Breaking up is hard to do (but sometimes it’s best for everyone)

Breaking up is hard to do (but sometimes it’s best for everyone)

Tim Bandos, CISO and VP Managed Security Services at Digital Guardian, discusses why breaking up with an existing provider, however painful, can sometimes be the best move for both parties.

There comes a time when every business needs to step back, take stock of its technology stack and consider whether it’s time for a change. Doing so doesn’t mean anyone’s at fault. Businesses regularly outgrow the capabilities that existing providers can offer or find their needs have changed in a way that makes another provider more suitable. Perhaps they’ve switched to a more agile business model, which makes partnering with an equally agile provider a logical choice.

Put simply, there are many reasons why a fresh start can be beneficial. Equally, holding on to existing partnerships beyond their natural expiry date can end up being detrimental for all involved. This article will look at three of the most common signs that it’s time to move on from your existing provider.

1) Failure to keep pace with new technology

Keeping on top of the latest technology can be an expensive endeavour, but any provider worth its salt knows it’s worth every penny if it helps customers improve operations and empowers employees to learn new skills. As such, if your provider is unwilling/unable to do so, it may well be time to look for a new one. Over reliance on outdated, legacy technology not only hinders customer operations, but it can also put sensitive customer and employee data at risk, particularly if it’s no longer supported on a regular basis. Without on-going security patches, such technology quickly becomes vulnerable to cyberattacks and a data breach of any size can have a significant impact on your reputation, financial affairs and ultimately, long-term survival. As such, it’s important to ensure that any providers your business partners with are following best practices. Good questions to ask include, ‘Are they investing in ensuring the security of their software, do they use safe APIs, are they using DevOps and do they have a CISO?’

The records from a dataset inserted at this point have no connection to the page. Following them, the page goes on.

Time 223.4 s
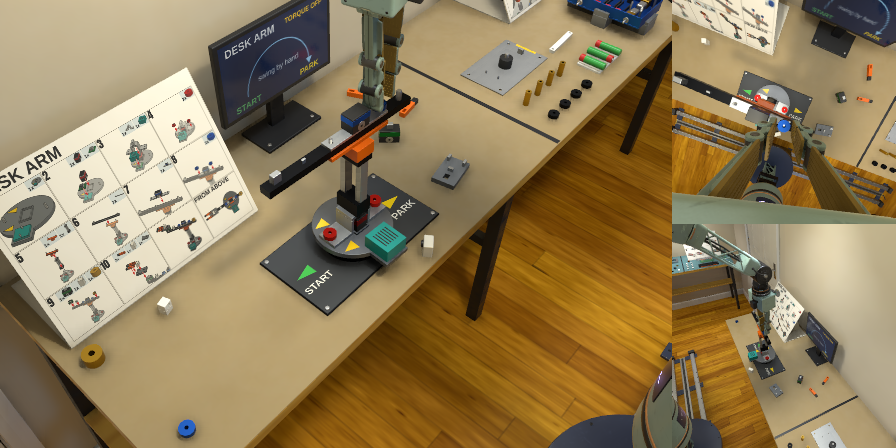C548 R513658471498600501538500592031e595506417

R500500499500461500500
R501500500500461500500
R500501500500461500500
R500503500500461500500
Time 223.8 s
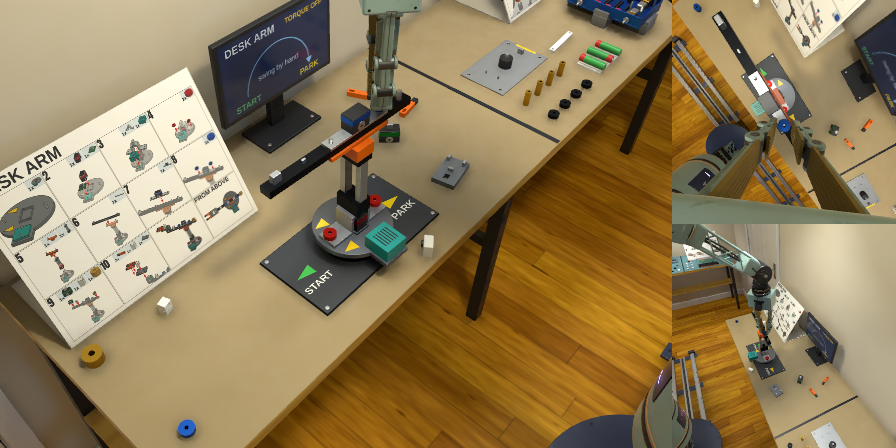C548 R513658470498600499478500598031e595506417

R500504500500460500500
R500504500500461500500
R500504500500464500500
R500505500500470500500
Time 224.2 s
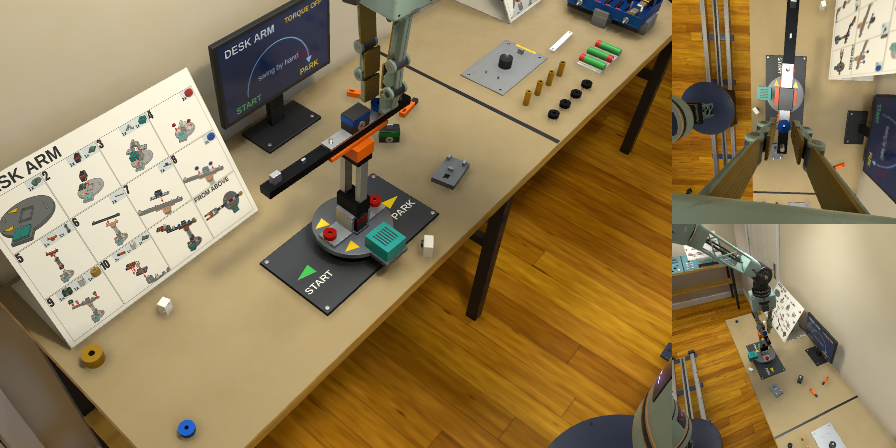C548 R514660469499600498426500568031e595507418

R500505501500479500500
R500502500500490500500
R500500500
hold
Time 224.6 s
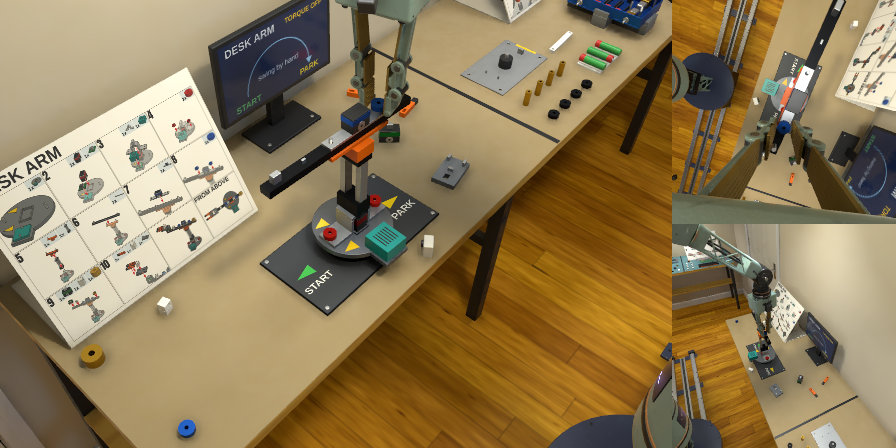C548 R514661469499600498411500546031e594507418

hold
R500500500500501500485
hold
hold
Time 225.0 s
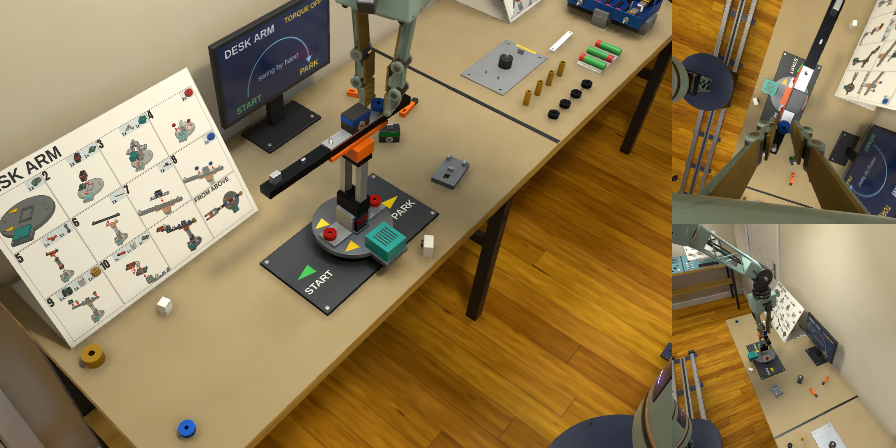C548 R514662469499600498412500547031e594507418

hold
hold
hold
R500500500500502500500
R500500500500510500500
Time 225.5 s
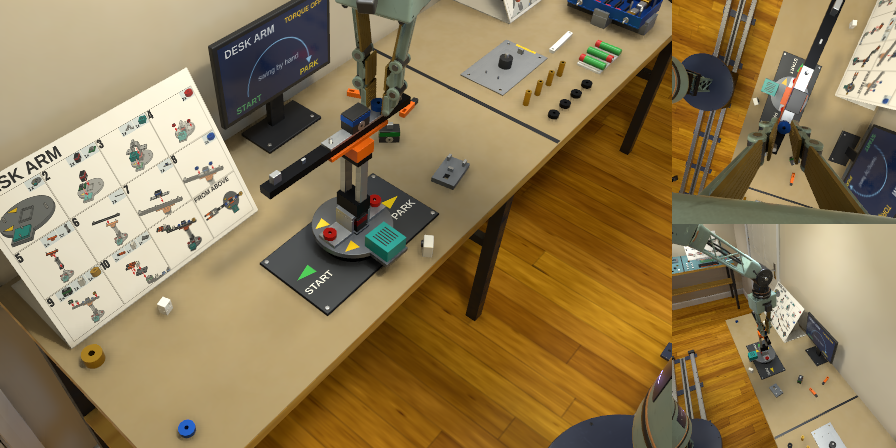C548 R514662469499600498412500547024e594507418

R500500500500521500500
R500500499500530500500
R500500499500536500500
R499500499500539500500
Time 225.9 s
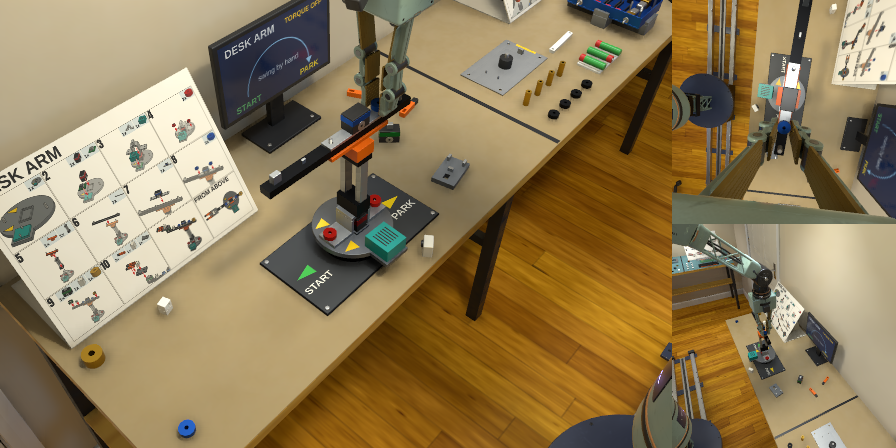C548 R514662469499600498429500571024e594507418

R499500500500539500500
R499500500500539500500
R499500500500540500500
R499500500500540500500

Unfortunately, when it comes to legacy technology, many organisations don’t help themselves. They have become too comfortable or familiar with it themselves, making them reluctant to change. However, in the end, such an approach benefits no one. Organisations miss great new tech-based opportunities to save money and/or improve performance, while providers rest on their laurels, causing them to become uncompetitive in the wider market. Providers should be proactive when it comes to keeping you apprised of the latest technology and solutions, especially if they can be an asset to your business. Ultimately, the key goal of every business is to grow market share and be as competitive as possible. If that isn’t possible with your current provider/technology, it’s probably time to leave.

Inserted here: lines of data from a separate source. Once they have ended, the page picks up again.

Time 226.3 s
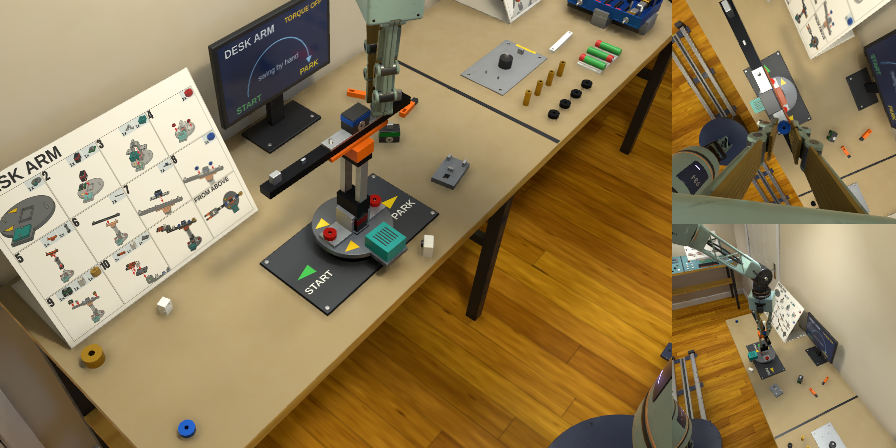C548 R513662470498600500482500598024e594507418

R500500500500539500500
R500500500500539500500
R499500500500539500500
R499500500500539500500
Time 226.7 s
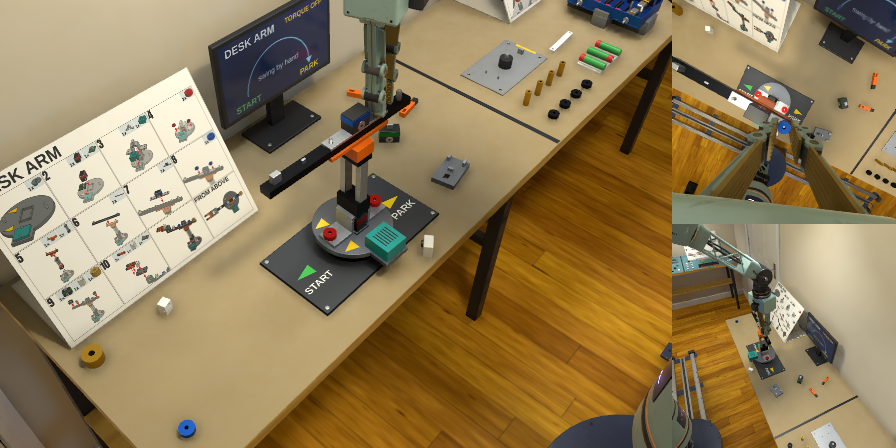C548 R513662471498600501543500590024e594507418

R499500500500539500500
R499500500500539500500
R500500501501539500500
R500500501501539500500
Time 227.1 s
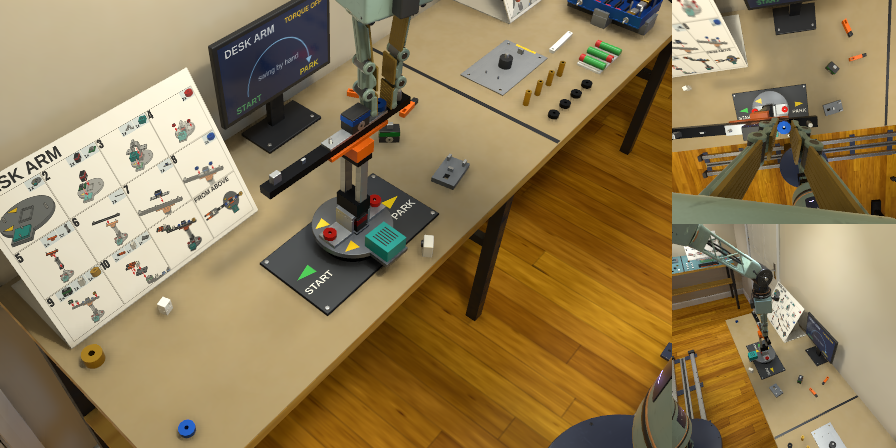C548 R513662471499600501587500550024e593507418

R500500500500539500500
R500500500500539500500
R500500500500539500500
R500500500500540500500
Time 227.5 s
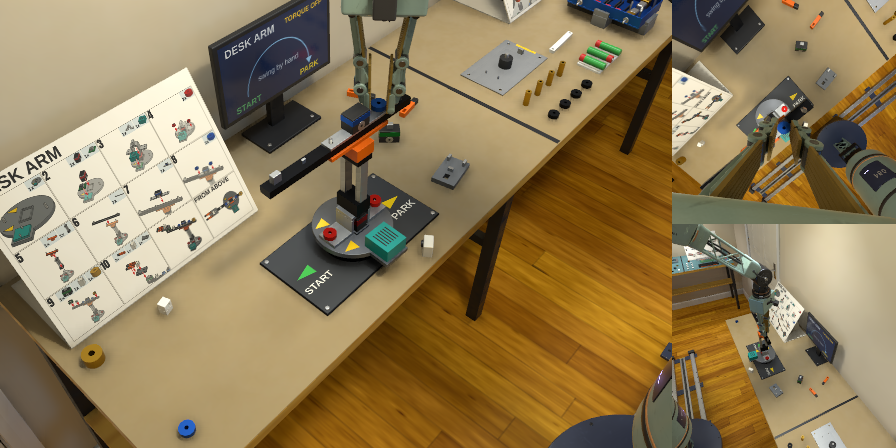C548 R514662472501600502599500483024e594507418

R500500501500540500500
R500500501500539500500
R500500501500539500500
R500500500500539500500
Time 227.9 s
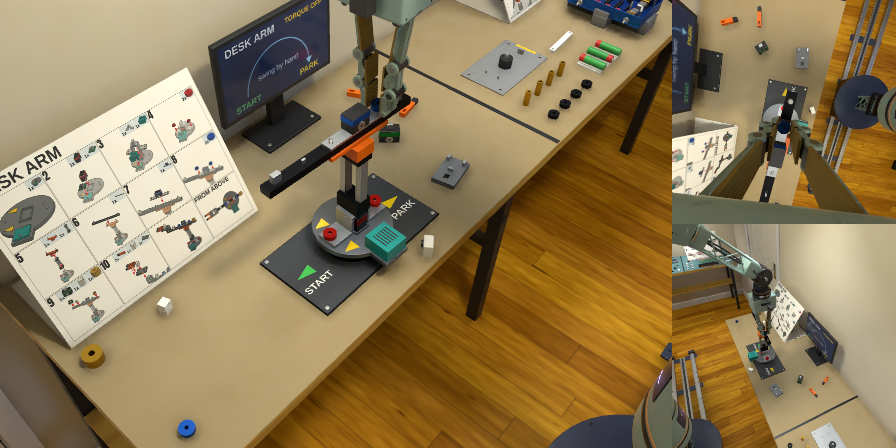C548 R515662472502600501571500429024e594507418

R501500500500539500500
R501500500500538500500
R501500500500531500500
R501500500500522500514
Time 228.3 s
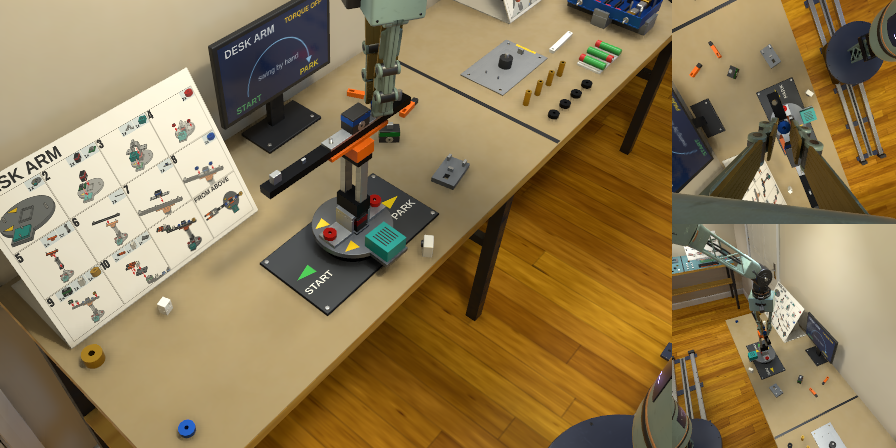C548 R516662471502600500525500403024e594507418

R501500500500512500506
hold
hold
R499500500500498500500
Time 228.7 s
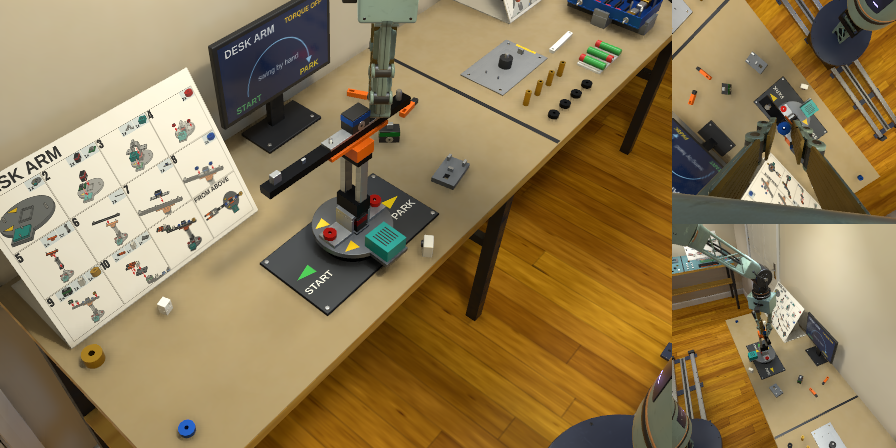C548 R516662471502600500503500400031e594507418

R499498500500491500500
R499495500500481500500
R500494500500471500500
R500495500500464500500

2) Changing business needs and goals

When it comes to data security, taking a ‘set it and forget it’ approach is never a good idea. Your provider needs to conduct regular audits to ensure existing policies and procedures are effective and/or make changes wherever needed. If not, there’s a strong chance you’ll have blind spots in your protection. Equally, if your provider’s IT services aren’t tailored to meet your own unique needs, vulnerabilities can quickly appear.

Perhaps your business has recently switched your systems to agile. Doing so requires a major cultural shift and another provider – one that’s also agile – may be better suited to complement your changing needs.

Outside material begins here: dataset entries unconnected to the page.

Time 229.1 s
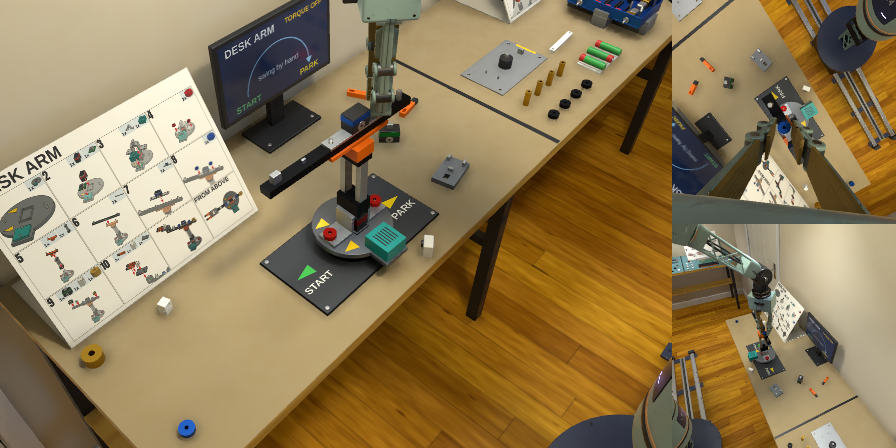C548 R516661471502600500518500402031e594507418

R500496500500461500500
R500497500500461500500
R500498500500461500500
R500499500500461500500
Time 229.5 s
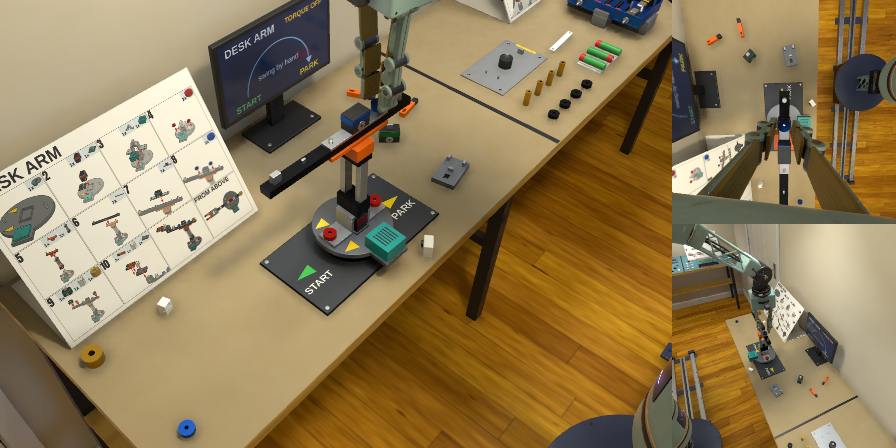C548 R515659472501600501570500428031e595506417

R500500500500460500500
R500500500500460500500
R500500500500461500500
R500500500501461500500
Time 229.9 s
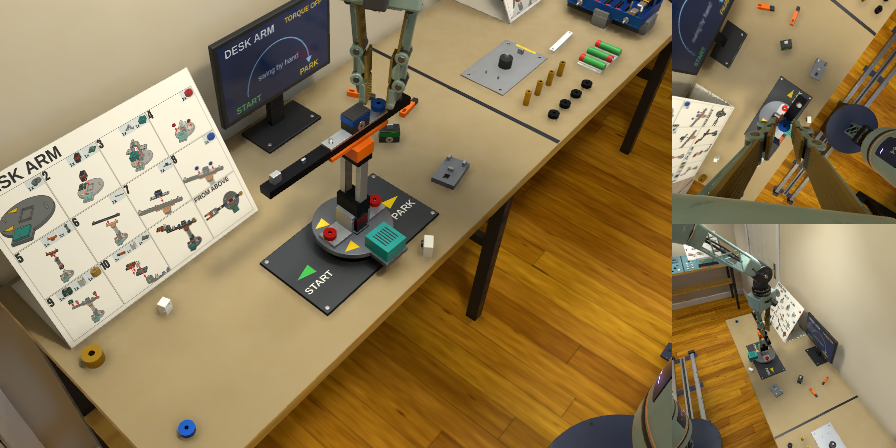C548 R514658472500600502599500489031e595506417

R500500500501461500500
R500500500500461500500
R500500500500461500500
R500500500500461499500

Depending on the sector your business operates in, shifting regulatory compliance requirements can also require major on-going attention. An effective provider should be aware of any changes and be able to offer guidance and advice about the best ways to meet them.

These are just a few of the ways in which business needs and goals can change over time, often with little prior warning. Effective providers should proactively help your business meet these new goals as quickly and efficiently as possible, not act as a barrier to it. If your current provider isn’t doing that, it might be time to re-evaluate.

3) The relationship with your existing provider has become strained or damaged

Perhaps the most obvious catalyst for change is if the relationship with your existing provider has deteriorated in some way. Effective providers act like true partners, keeping your best interests top of mind at all times. If this isn’t happening, then something is definitely amiss. Unfortunately, many providers try to take advantage of the high costs/uncertainty associated with switching to try and hold customers captive, continually raising licensing, subscription or support prices every year, while offering few service improvements (if any) in return. Having to deal with an endless line of support tickets, or a hectic support workflow where it’s difficult to get status updates quickly can also be a big sign that it’s time for a change.

Lack of communication can be another red flag, particularly when it’s related to known product issues that could affect your business. Examples of this include failing to notify you of product management road maps or planned maintenance that will cause unavoidable downtime.

For many businesses, a customer success programme is also becoming increasingly important, enabling them to gather crucial feedback on how customers really feel at any given time. The same applies to providers. After all, retention is a two-way street. If you’re dissatisfied with your existing relationship and your provider isn’t actively working to allay your concerns, why are you choosing to stay with them?

Changing IT providers can be a difficult and time-consuming process, but sometimes it is a necessary step on the path to future success for your business. Whether you’ve simply outgrown your current provider, or have become disillusioned with the service being provided, don’t let the fear of change prevent you from making it. Sadly, loyalty is no longer rewarded like it used to be. In many cases it can even be punished, with higher prices and decreasing levels of service becoming par for the course. As such, it’s important to critically assess if your provider is really meeting your needs on a regular basis and if not, give serious consideration to finding someone who will.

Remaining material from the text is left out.